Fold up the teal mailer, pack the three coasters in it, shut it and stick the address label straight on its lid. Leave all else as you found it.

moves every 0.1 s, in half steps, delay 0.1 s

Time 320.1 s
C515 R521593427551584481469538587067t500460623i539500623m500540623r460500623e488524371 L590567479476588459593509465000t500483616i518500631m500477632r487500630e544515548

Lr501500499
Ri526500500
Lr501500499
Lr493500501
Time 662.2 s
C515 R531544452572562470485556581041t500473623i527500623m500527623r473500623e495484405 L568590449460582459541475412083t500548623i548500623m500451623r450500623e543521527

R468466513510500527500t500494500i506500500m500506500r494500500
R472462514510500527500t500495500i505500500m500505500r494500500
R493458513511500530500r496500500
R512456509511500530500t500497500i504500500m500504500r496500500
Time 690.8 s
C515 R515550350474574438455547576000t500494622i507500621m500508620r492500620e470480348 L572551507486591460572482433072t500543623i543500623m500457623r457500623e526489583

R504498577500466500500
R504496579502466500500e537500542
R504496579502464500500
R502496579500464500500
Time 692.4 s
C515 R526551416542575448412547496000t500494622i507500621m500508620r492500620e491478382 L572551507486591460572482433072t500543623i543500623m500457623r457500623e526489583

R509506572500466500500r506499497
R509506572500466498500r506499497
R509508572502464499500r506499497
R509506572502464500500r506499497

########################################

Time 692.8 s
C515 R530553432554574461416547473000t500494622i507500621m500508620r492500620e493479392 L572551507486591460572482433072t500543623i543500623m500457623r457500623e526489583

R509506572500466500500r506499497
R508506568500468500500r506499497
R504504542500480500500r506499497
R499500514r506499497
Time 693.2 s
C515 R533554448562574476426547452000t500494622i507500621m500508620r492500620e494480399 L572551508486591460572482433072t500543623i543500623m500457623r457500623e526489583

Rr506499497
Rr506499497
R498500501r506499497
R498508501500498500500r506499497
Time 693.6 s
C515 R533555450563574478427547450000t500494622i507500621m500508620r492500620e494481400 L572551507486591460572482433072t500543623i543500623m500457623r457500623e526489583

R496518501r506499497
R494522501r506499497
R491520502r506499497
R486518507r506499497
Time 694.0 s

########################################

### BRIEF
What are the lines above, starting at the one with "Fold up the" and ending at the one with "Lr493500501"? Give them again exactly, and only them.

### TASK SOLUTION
Fold up the teal mailer, pack the three coasters in it, shut it and stick the address label straight on its lid. Leave all else as you found it.

moves every 0.1 s, in half steps, delay 0.1 s

Time 320.1 s
C515 R521593427551584481469538587067t500460623i539500623m500540623r460500623e488524371 L590567479476588459593509465000t500483616i518500631m500477632r487500630e544515548

Lr501500499
Ri526500500
Lr501500499
Lr493500501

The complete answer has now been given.